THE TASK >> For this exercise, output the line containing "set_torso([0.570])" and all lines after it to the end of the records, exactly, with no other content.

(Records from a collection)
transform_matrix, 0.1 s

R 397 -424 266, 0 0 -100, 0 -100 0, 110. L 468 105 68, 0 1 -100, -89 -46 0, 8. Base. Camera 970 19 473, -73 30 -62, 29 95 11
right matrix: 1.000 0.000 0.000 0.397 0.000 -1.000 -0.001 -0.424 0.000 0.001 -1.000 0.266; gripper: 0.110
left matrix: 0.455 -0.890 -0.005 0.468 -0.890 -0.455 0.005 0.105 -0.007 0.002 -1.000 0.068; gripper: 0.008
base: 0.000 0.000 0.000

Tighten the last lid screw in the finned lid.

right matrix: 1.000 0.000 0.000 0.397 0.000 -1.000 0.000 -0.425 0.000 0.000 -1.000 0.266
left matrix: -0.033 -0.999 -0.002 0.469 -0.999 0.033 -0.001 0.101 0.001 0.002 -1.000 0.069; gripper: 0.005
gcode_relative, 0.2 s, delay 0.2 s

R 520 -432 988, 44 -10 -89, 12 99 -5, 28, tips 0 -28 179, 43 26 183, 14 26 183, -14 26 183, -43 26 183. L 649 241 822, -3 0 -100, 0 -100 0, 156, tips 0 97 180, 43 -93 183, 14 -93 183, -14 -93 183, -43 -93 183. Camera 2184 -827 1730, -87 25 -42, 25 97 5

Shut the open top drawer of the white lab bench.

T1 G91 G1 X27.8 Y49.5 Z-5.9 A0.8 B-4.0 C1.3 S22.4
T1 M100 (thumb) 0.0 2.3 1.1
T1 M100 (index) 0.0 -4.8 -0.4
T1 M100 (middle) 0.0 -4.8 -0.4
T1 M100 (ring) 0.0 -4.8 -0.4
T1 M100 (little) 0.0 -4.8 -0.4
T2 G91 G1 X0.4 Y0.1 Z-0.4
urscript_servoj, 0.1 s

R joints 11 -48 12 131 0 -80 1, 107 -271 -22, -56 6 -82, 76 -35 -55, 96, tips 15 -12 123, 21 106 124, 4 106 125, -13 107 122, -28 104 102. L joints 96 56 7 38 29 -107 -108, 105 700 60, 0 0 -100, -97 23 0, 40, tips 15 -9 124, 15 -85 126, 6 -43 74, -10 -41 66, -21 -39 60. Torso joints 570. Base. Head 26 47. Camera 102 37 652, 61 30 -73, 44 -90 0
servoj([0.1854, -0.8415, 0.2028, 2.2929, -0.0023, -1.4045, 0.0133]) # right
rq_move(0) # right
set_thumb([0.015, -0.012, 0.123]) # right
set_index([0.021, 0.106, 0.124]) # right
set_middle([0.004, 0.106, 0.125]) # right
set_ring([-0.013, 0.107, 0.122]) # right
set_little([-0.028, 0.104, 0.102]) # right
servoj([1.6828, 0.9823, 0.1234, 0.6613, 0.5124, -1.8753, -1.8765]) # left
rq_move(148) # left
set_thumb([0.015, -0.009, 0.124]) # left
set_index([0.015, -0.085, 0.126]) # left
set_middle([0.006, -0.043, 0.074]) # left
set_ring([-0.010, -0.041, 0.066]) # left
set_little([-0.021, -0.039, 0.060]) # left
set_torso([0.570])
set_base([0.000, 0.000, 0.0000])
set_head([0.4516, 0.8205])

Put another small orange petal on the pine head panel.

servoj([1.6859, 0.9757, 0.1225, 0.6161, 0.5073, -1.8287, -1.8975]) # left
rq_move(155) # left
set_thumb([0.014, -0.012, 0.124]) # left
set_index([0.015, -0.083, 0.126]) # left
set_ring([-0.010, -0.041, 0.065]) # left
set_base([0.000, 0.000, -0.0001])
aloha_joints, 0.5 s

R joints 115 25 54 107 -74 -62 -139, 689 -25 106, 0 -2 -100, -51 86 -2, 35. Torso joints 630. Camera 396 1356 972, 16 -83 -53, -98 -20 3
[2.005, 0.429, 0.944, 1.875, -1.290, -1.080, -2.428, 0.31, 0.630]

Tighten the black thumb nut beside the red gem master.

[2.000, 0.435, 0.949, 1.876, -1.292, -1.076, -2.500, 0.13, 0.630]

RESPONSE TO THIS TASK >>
set_torso([0.570])
set_base([0.000, 0.000, 0.0000])
set_head([0.4516, 0.8205])

Put another small orange petal on the pine head panel.

servoj([1.6859, 0.9757, 0.1225, 0.6161, 0.5073, -1.8287, -1.8975]) # left
rq_move(155) # left
set_thumb([0.014, -0.012, 0.124]) # left
set_index([0.015, -0.083, 0.126]) # left
set_ring([-0.010, -0.041, 0.065]) # left
set_base([0.000, 0.000, -0.0001])
aloha_joints, 0.5 s

R joints 115 25 54 107 -74 -62 -139, 689 -25 106, 0 -2 -100, -51 86 -2, 35. Torso joints 630. Camera 396 1356 972, 16 -83 -53, -98 -20 3
[2.005, 0.429, 0.944, 1.875, -1.290, -1.080, -2.428, 0.31, 0.630]

Tighten the black thumb nut beside the red gem master.

[2.000, 0.435, 0.949, 1.876, -1.292, -1.076, -2.500, 0.13, 0.630]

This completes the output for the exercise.